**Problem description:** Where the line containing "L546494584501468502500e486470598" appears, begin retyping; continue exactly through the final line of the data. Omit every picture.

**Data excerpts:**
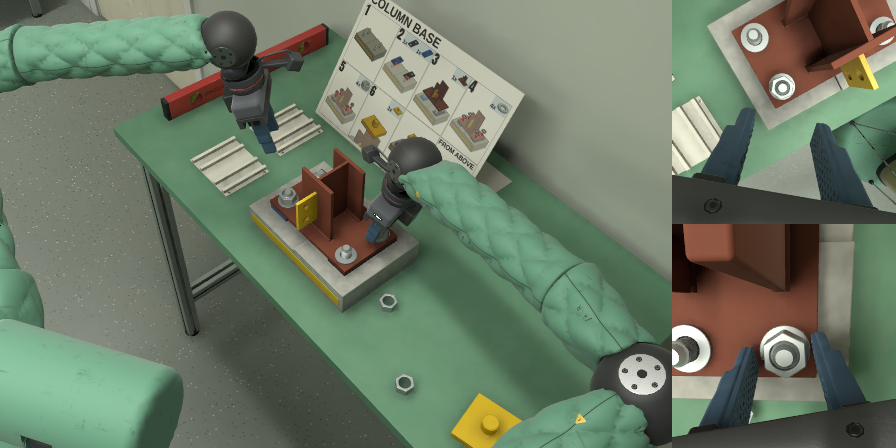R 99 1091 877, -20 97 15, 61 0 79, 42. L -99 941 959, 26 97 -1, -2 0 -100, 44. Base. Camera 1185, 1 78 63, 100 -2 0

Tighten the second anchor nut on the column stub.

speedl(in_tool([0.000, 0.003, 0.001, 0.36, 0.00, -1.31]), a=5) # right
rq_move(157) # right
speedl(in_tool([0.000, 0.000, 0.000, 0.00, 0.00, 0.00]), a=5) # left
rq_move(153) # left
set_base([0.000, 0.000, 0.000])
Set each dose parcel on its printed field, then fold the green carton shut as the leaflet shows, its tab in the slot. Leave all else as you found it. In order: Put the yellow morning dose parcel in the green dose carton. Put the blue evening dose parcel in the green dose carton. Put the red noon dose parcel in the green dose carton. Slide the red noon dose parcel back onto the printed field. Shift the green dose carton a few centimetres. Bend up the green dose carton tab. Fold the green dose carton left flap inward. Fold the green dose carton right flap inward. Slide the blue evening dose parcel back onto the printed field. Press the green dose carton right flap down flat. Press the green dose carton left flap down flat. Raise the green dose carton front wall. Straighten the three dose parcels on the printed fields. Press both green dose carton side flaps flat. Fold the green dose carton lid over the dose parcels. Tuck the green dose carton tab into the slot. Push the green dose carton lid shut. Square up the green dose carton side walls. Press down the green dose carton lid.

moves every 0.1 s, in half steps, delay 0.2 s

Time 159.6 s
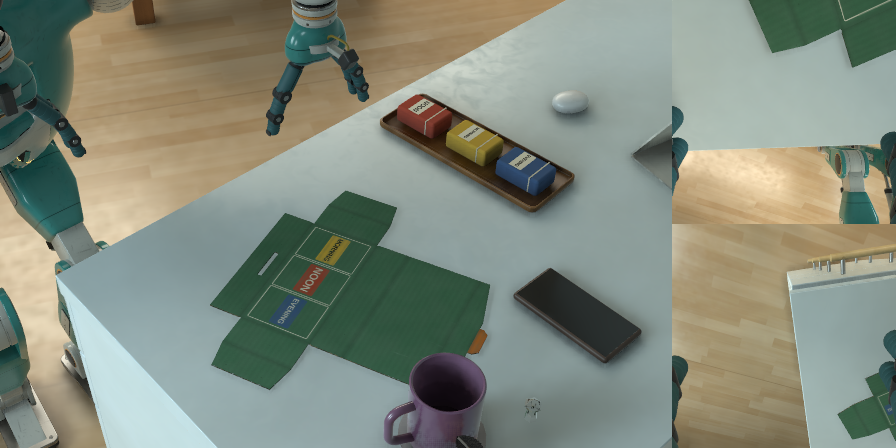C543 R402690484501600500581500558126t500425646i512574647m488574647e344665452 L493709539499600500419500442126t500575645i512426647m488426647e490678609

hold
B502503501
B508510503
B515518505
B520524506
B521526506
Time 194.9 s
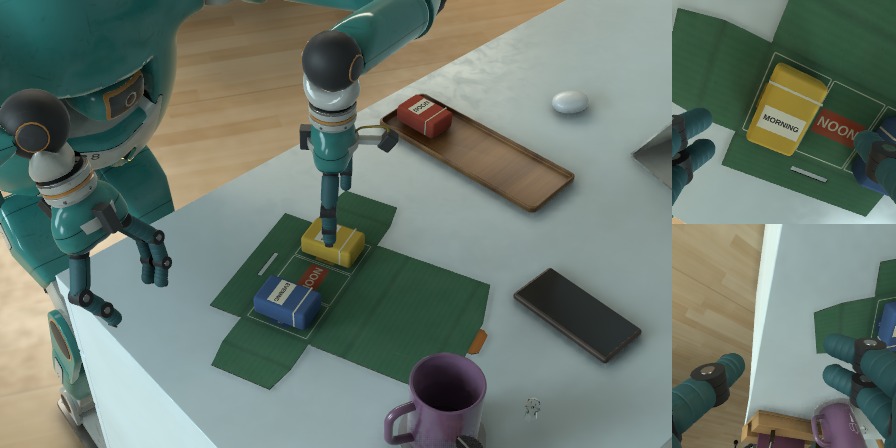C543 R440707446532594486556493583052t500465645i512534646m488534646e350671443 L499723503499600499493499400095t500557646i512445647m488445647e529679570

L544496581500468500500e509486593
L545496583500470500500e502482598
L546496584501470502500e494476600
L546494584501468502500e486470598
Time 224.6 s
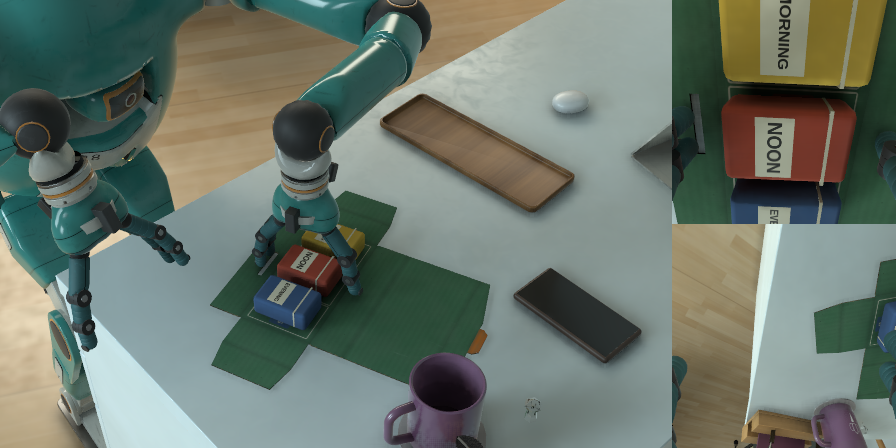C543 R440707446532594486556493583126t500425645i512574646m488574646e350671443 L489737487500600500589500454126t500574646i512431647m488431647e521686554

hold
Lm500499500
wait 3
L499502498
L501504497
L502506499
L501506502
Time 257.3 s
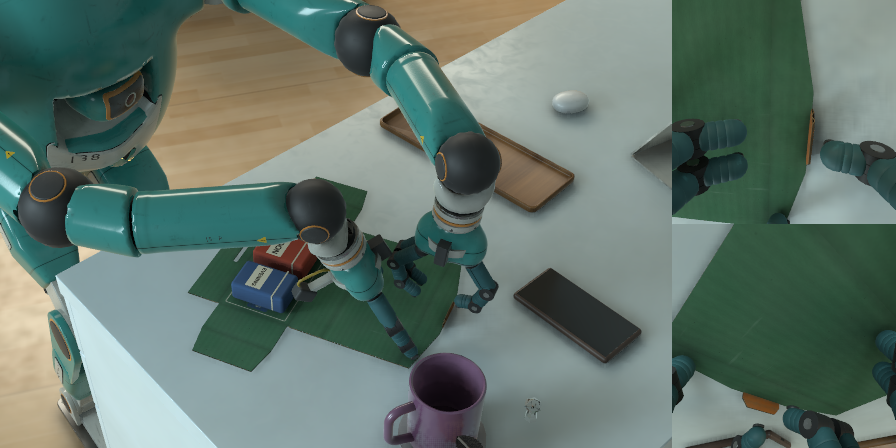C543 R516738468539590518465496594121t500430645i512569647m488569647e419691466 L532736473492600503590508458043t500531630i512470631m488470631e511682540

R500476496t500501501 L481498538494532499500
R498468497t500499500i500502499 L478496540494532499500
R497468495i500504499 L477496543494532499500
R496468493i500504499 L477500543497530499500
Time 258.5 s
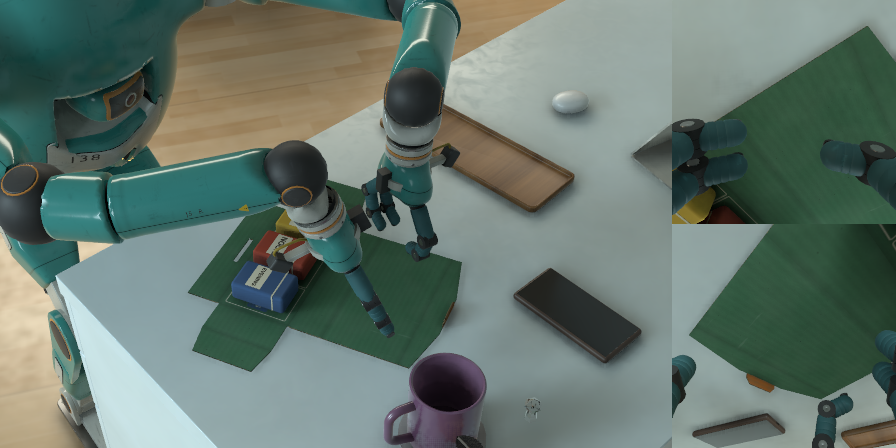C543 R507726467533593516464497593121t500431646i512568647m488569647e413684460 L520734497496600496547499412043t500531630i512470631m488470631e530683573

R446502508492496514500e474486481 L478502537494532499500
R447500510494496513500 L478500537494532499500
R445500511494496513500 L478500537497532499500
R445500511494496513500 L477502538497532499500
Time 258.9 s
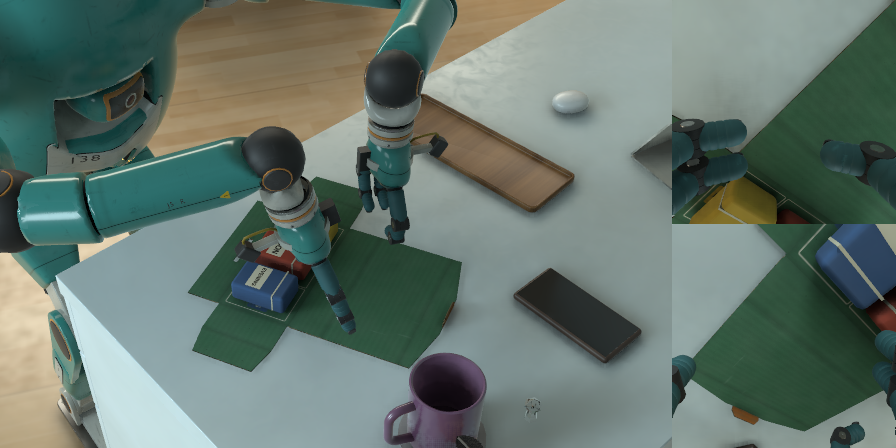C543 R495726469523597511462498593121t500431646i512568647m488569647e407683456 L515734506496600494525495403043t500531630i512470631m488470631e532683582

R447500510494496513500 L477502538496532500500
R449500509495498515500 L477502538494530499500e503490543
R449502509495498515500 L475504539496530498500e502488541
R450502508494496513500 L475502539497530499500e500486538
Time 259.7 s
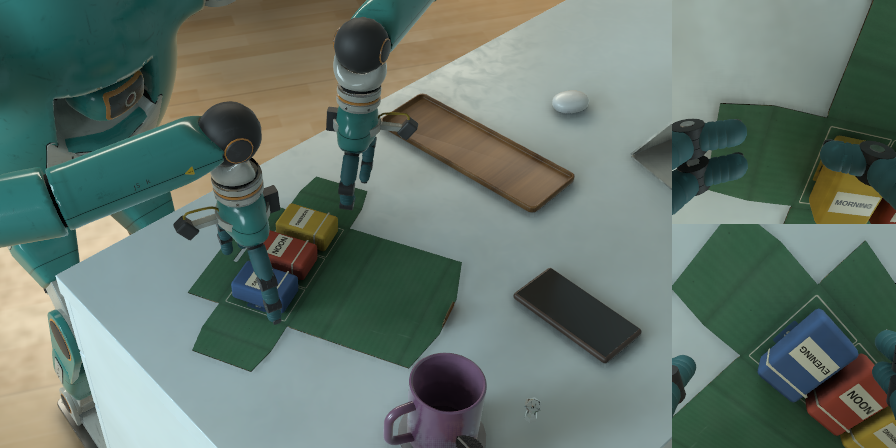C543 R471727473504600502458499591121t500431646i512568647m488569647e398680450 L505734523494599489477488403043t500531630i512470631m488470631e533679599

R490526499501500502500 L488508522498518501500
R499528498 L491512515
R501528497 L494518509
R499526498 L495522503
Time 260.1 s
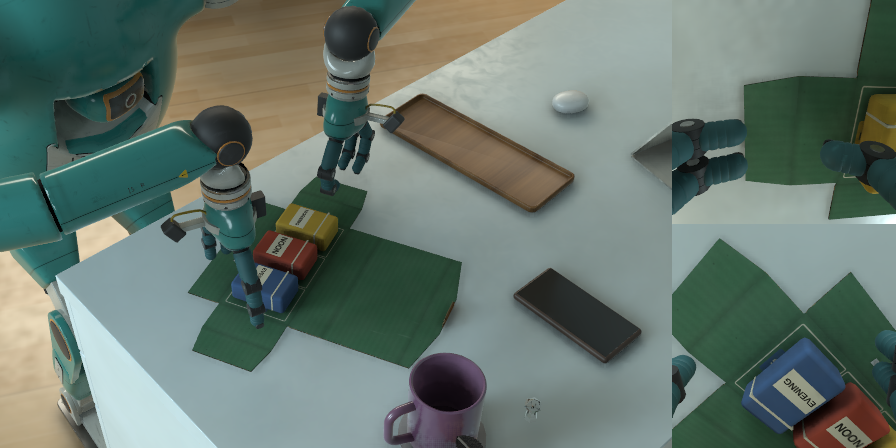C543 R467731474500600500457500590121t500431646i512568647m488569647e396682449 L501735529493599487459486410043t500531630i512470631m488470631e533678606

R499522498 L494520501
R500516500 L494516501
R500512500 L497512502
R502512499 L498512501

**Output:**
L546494584501468502500e486470598
Time 224.6 s
C543 R440707446532594486556493583126t500425645i512574646m488574646e350671443 L489737487500600500589500454126t500574646i512431647m488431647e521686554

hold
Lm500499500
wait 3
L499502498
L501504497
L502506499
L501506502
Time 257.3 s
C543 R516738468539590518465496594121t500430645i512569647m488569647e419691466 L532736473492600503590508458043t500531630i512470631m488470631e511682540

R500476496t500501501 L481498538494532499500
R498468497t500499500i500502499 L478496540494532499500
R497468495i500504499 L477496543494532499500
R496468493i500504499 L477500543497530499500
Time 258.5 s
C543 R507726467533593516464497593121t500431646i512568647m488569647e413684460 L520734497496600496547499412043t500531630i512470631m488470631e530683573

R446502508492496514500e474486481 L478502537494532499500
R447500510494496513500 L478500537494532499500
R445500511494496513500 L478500537497532499500
R445500511494496513500 L477502538497532499500
Time 258.9 s
C543 R495726469523597511462498593121t500431646i512568647m488569647e407683456 L515734506496600494525495403043t500531630i512470631m488470631e532683582

R447500510494496513500 L477502538496532500500
R449500509495498515500 L477502538494530499500e503490543
R449502509495498515500 L475504539496530498500e502488541
R450502508494496513500 L475502539497530499500e500486538
Time 259.7 s
C543 R471727473504600502458499591121t500431646i512568647m488569647e398680450 L505734523494599489477488403043t500531630i512470631m488470631e533679599

R490526499501500502500 L488508522498518501500
R499528498 L491512515
R501528497 L494518509
R499526498 L495522503
Time 260.1 s
C543 R467731474500600500457500590121t500431646i512568647m488569647e396682449 L501735529493599487459486410043t500531630i512470631m488470631e533678606

R499522498 L494520501
R500516500 L494516501
R500512500 L497512502
R502512499 L498512501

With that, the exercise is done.